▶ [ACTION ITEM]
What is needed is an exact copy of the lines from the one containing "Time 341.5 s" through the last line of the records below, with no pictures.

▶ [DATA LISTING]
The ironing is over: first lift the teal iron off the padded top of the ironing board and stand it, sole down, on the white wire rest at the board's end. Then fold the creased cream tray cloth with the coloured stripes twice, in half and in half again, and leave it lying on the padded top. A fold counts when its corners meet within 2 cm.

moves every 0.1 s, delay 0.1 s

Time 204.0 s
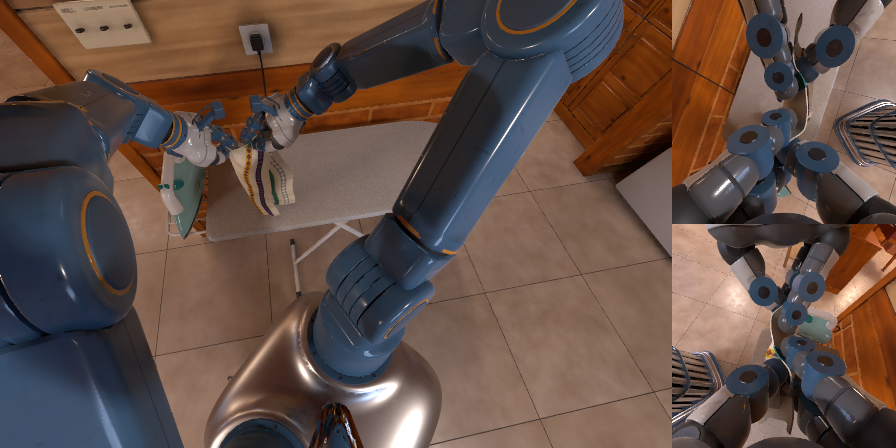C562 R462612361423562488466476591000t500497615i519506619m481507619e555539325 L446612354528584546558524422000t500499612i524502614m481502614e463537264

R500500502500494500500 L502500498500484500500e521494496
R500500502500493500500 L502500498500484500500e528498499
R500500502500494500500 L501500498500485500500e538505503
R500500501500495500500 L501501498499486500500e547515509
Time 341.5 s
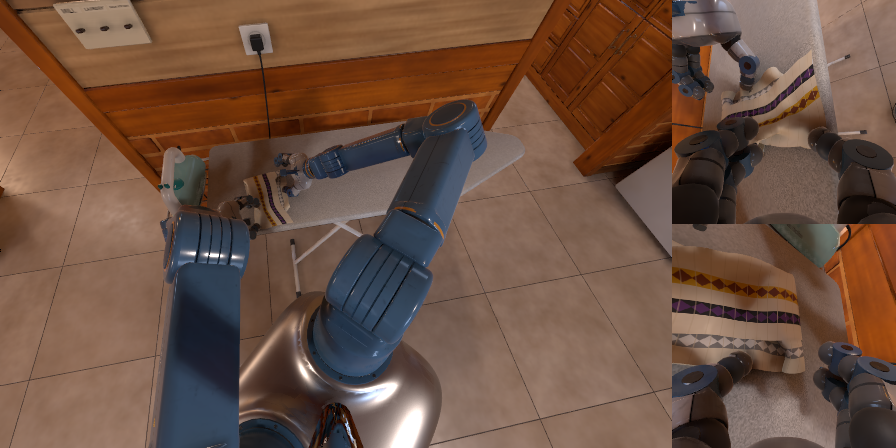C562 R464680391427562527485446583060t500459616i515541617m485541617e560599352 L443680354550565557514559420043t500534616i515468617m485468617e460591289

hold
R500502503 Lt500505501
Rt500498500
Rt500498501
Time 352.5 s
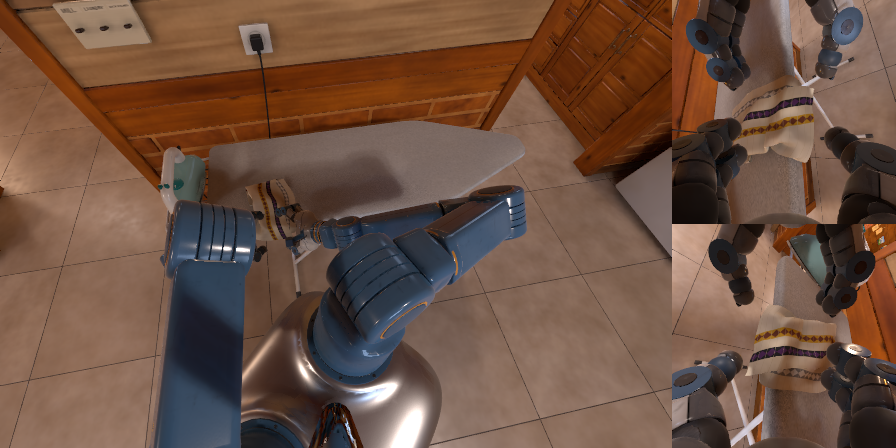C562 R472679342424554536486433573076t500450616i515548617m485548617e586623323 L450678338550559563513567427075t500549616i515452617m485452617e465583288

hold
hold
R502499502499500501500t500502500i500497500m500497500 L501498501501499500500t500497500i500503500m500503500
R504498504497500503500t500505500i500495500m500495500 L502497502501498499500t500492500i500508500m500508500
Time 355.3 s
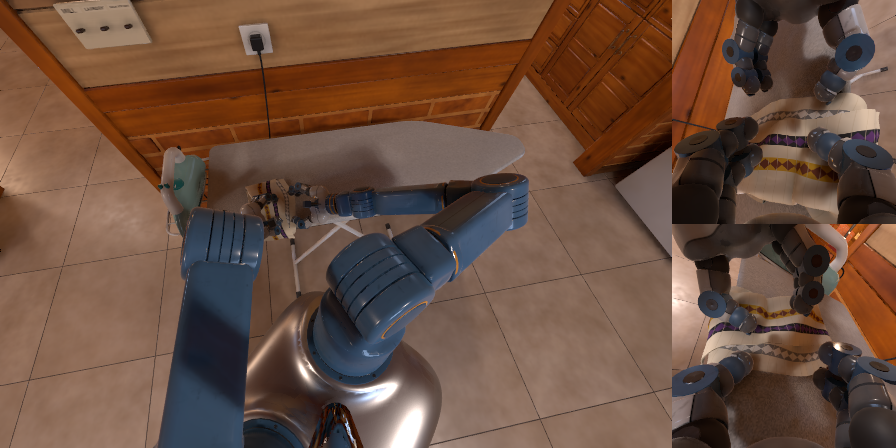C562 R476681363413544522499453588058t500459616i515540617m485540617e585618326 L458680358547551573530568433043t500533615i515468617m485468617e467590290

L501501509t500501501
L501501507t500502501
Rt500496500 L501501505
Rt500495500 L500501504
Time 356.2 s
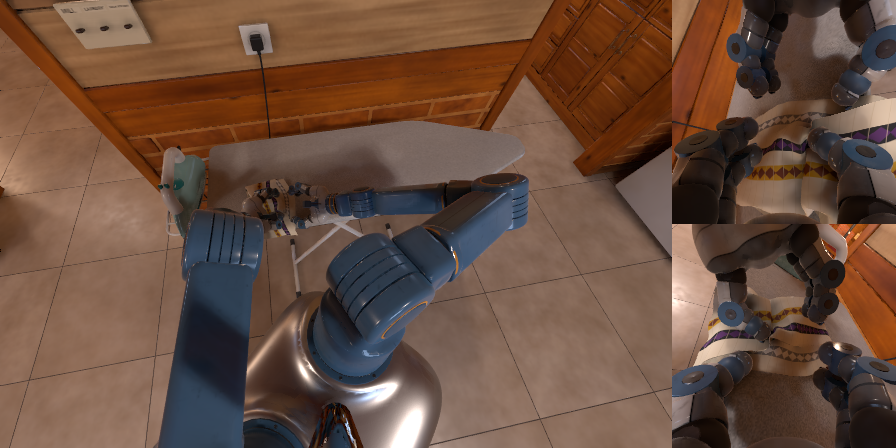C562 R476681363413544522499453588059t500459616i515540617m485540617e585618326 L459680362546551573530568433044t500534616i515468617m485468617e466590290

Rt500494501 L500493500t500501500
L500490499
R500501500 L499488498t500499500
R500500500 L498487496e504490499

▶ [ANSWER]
Time 341.5 s
C562 R464680391427562527485446583060t500459616i515541617m485541617e560599352 L443680354550565557514559420043t500534616i515468617m485468617e460591289

hold
R500502503 Lt500505501
Rt500498500
Rt500498501
Time 352.5 s
C562 R472679342424554536486433573076t500450616i515548617m485548617e586623323 L450678338550559563513567427075t500549616i515452617m485452617e465583288

hold
hold
R502499502499500501500t500502500i500497500m500497500 L501498501501499500500t500497500i500503500m500503500
R504498504497500503500t500505500i500495500m500495500 L502497502501498499500t500492500i500508500m500508500
Time 355.3 s
C562 R476681363413544522499453588058t500459616i515540617m485540617e585618326 L458680358547551573530568433043t500533615i515468617m485468617e467590290

L501501509t500501501
L501501507t500502501
Rt500496500 L501501505
Rt500495500 L500501504
Time 356.2 s
C562 R476681363413544522499453588059t500459616i515540617m485540617e585618326 L459680362546551573530568433044t500534616i515468617m485468617e466590290

Rt500494501 L500493500t500501500
L500490499
R500501500 L499488498t500499500
R500500500 L498487496e504490499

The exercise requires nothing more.